Todas as principais entidades globais, seja na Saúde ou Educação, aumentaram sua velocidade de adotar “protocolos digitais baseados em ontologia consagrada”, principalmente quando estes podem ser usados em conjunto com plataformas Generativas (LLMs). A Unesco, por exemplo, publicou em abril de 2023 seu “ChatGPT and Artificial Intelligence in Higher Education: Quick Start Guide”, um roteiro explicando como o ChatGPT pode ser usado no ensino superior, descrevendo as principais recomendações e protocolos para o uso da plataforma na graduação superior. Na área de Saúde, notadamente nas implementações de protocolos clínicos, os DAKs podem ser acelerados com o uso das LLMs, viabilizando agilidade e força para personalizar cada aplicação clínica, principalmente no auitocuidado. Outro estudo, publicado em setembro de 2023 pela The Lancet (“ChatGPT: promise and challenges for deployment in low- and middle-income countries”), mostra parâmetros diretos em que as LLMs podem fazer a diferença na redução dos mais de 3,5 bilhões de indivíduos no mundo que não tem acesso aos serviços essenciais de saúde (fonte: OMS).
Ou seja, é o momento de voltar a pensar com seriedade na intensificação dos protocolos clínicos de saúde pública. Plataformas de IA, com seu arsenal de linguagens naturais, podem facilmente transformar narrativas longas, desafiadoras ao usuário comum e quase sempre difíceis de serem transformadas em protocolos digitais em mecanismos simples e diretos de adoção. Exemplos de utilização dessa amálgama (DAKs + LLMs) são inúmeros: busca de informações em saúde; comunicados e alertas epidemiológicos; eLearning (letramento em saúde); mapeamento de geolocalização de unidades de atendimento; comunicação médico-paciente; suporte a decisão do paciente; rastreamento de saúde pessoal (pré-diagnóstico); suporte a prestação de serviços à distância (telemedicina); coordenação de encaminhamento; gerenciamento de correlações em resultados de exames, etc. Os DAKs podem garantir que as intervenções digitais não causem danos, ou diminuam a assertividade das práticas de autocuidado.

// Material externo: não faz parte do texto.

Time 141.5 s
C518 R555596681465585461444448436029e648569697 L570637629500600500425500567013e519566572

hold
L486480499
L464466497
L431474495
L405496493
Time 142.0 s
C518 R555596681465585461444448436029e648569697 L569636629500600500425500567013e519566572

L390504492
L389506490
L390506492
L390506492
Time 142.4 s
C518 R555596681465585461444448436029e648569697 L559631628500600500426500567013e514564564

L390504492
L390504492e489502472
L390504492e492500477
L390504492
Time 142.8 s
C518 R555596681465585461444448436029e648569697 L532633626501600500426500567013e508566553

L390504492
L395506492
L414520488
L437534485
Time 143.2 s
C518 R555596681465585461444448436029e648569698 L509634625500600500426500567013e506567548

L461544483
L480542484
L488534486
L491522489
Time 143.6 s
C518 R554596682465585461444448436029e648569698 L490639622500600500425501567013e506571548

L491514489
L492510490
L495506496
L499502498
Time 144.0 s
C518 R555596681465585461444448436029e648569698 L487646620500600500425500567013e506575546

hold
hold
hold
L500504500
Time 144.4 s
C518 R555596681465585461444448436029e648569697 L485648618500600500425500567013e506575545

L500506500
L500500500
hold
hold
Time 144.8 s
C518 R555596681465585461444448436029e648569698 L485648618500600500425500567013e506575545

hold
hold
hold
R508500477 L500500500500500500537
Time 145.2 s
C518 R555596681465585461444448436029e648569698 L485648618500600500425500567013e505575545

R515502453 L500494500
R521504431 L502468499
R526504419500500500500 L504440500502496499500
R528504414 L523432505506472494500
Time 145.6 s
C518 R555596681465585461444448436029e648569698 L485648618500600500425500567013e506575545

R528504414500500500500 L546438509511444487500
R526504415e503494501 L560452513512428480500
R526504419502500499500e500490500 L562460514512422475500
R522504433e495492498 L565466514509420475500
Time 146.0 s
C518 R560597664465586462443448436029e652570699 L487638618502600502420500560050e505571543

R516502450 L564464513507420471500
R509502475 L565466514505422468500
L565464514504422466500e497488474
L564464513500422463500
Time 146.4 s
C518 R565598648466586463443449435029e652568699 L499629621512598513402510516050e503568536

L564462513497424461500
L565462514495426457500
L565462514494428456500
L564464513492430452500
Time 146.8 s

“A primeira regra de qualquer tecnologia utilizada em saúde é que a automação aplicada a uma operação eficiente aumentará a sua eficiência. Mas a segunda regra também é importante: a automação aplicada a uma operação ineficiente aumentará a sua ineficiência”. Estamos correndo e avançando na digitalização em saúde. Isso é bom. Mas é fácil voltar para trás e fazer coisas que consomem mais tempo e geram mais erros do que aquelas que já digitalizamos. Não basta acertar um alvo fixo, é preciso acertá-lo em movimento, em fluxo, em constante transformação. O ensaista irlandês C.S. Lewis, autor do hilário “Cartas de um Diabo a seu Aprendiz”, cunhou uma expressão quem bem poderia explicar os alvos-móveis da saúde digital: "Você não pode voltar e mudar o começo, mas pode começar de onde está e mudar o fim, todos os dias."